Lead Investigator(s): Kelvin Chan, Scott Gavura, Wanrudee Isaranuwatchai
Lead Institution: Sunnybrook Research Institute
Co-Investigators: Jaclyn Beca, Wei Fang Dai, Jessica Arias, Lisa Milgram, Elaine Meertens, Arthur Manzon, Sherrie Hertz, Sean Hopkins, Tom Kouroukis, Chris Bredeson, William Wai Lun Wong, Petros Pechlivanoglou, Pierre Villeneuve, Sumit Gupta, Alexandra Chambers, Christine Chen, Lee Mozessohn, Danielle Rodin, David Hodgson, Sang Mi Lee
ARCC Program Area(s): Health Technology Assessment
Main Funder/Other Partners: Ontario Institute for Cancer Research, BioCanRx
ARCC Contribution: In-Kind (research support)
Funding Term: 2019-2021
See a project summary at https://biocanrx.com/csei-chan
New cancer therapies on the horizon provide great promise to cancer patients, however, these new technologies are often very expensive and resource intensive in a health system already strained. Two examples of these new therapies include biosimilars and Chimeric Antigen Receptor T-cell (CAR T-cell) therapy. Biosimilars are biologic medical products that are equivalent, though not identical, to original biologics that are manufactured by different companies when original biologic patents expire. Biologics are often very expensive, with biosimilars promising substantial cost-savings once available. Bevacizumab (trade name Avastin), is a biologic used to treat several types of cancer including advanced colorectal cancer, and biosimilar bevacizumab was approved by Health Canada in mid-2018 with availability expected in early 2019. CAR T-cell therapy is a personalized therapy where a person’s own T-cells are harvested, modified to specifically target cancer cells, and readministered to the person where they bind to and kill cancer cells. While extremely promising for both pediatric leukemia and adult lymphoma populations in terms of efficacy, CAR T-cell therapy is very costly, and has significant toxicity and related resource needs associated with it.

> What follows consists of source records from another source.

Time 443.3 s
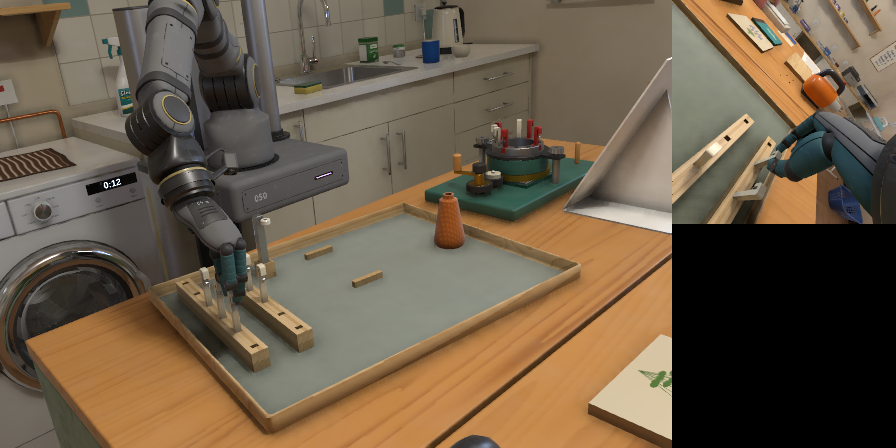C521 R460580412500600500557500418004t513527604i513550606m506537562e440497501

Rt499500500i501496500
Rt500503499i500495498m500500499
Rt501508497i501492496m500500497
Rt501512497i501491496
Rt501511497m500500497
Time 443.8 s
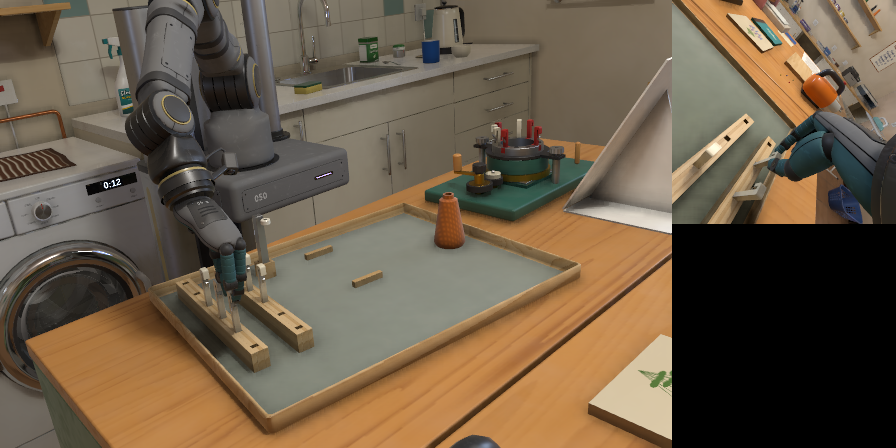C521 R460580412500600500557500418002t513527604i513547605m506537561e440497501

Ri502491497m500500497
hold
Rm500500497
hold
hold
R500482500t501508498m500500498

CAR T-cell therapy has been approved by Health Canada in both populations, and a funding recommendation from CADTH is expected in early 2019. Understanding the real-world uptake, budget impact, effectiveness, safety, and cost-effectiveness of these new technologies is critical for system planning, resource allocation, and especially, ensuring the best patient care possible. We will conduct real-world evaluations of biosimilar bevacizumab and CAR T-cell therapy, evaluating uptake, health outcomes, and economic impacts in the Ontario landscape. The evidence generated by these valuations can then be used to make informed decisions regarding the real-world impact of these new technologies, and to help develop proper policies and guidelines to ensure the best evidence-based care for people with cancer.